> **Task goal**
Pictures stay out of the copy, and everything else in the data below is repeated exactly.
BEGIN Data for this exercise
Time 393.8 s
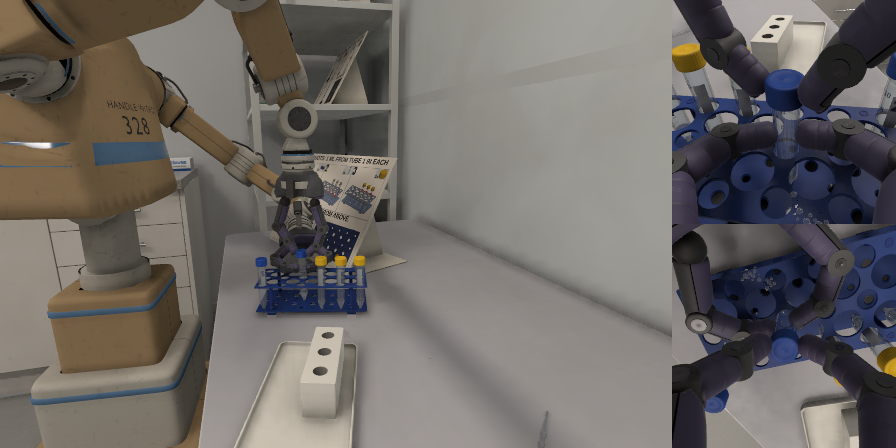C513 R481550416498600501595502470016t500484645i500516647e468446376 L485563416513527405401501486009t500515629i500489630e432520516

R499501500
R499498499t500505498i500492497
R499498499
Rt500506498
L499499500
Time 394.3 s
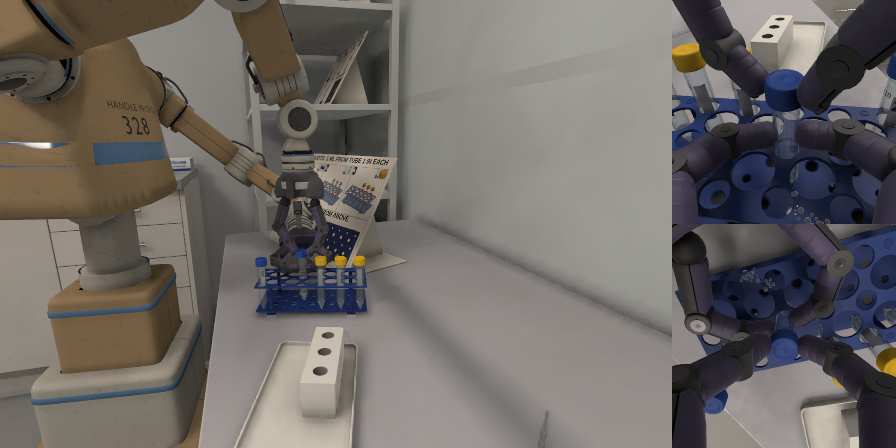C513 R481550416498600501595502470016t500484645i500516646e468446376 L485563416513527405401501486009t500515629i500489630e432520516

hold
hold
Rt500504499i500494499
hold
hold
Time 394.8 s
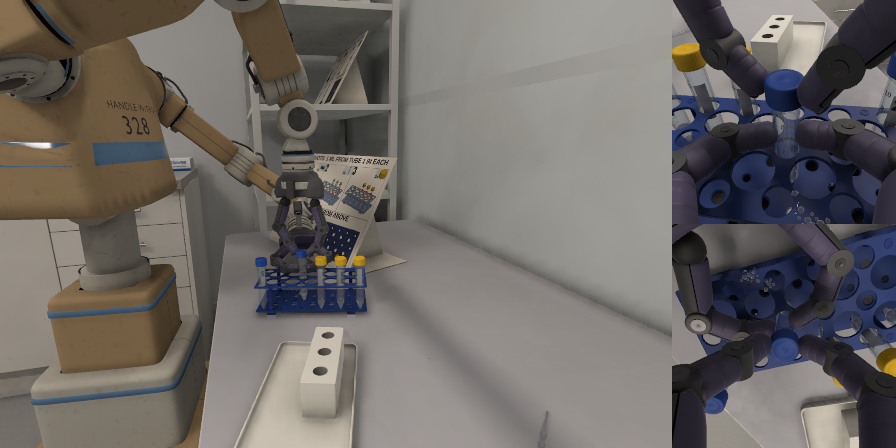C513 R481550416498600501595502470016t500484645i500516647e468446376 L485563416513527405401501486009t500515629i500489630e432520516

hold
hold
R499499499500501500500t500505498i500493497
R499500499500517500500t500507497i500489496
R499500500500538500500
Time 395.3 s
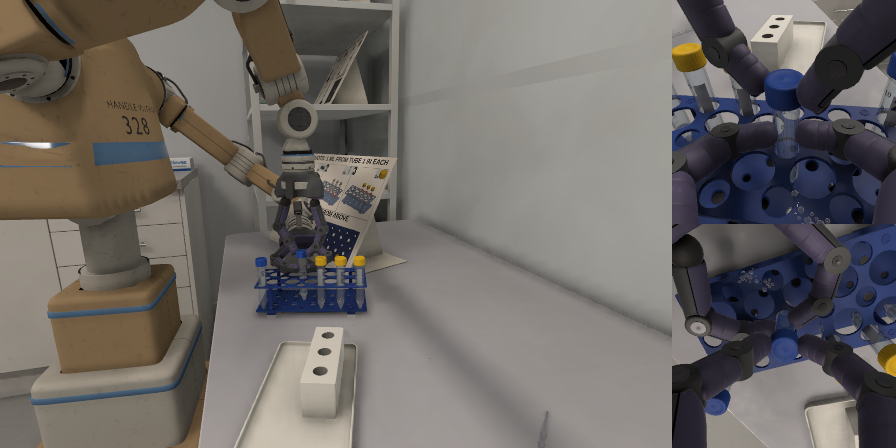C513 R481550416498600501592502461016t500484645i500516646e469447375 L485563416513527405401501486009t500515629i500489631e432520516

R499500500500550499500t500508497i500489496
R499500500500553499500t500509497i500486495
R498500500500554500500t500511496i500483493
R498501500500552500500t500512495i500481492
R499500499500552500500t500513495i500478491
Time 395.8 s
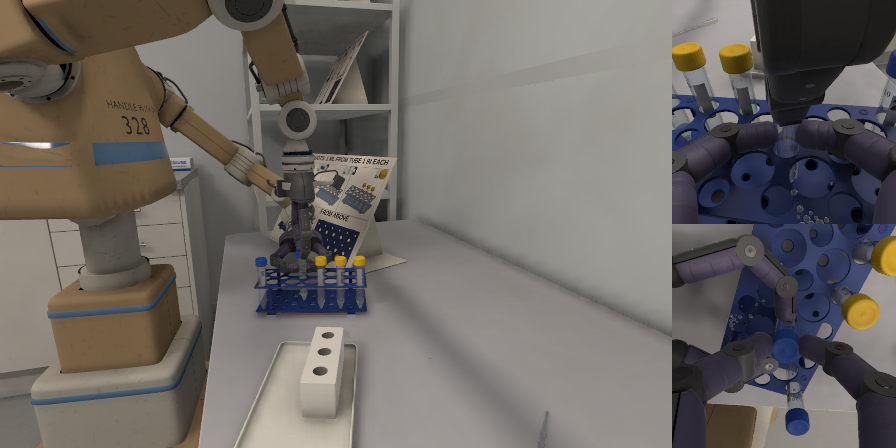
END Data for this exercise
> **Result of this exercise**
Time 393.8 s
C513 R481550416498600501595502470016t500484645i500516647e468446376 L485563416513527405401501486009t500515629i500489630e432520516

R499501500
R499498499t500505498i500492497
R499498499
Rt500506498
L499499500
Time 394.3 s
C513 R481550416498600501595502470016t500484645i500516646e468446376 L485563416513527405401501486009t500515629i500489630e432520516

hold
hold
Rt500504499i500494499
hold
hold
Time 394.8 s
C513 R481550416498600501595502470016t500484645i500516647e468446376 L485563416513527405401501486009t500515629i500489630e432520516

hold
hold
R499499499500501500500t500505498i500493497
R499500499500517500500t500507497i500489496
R499500500500538500500
Time 395.3 s
C513 R481550416498600501592502461016t500484645i500516646e469447375 L485563416513527405401501486009t500515629i500489631e432520516

R499500500500550499500t500508497i500489496
R499500500500553499500t500509497i500486495
R498500500500554500500t500511496i500483493
R498501500500552500500t500512495i500481492
R499500499500552500500t500513495i500478491
Time 395.8 s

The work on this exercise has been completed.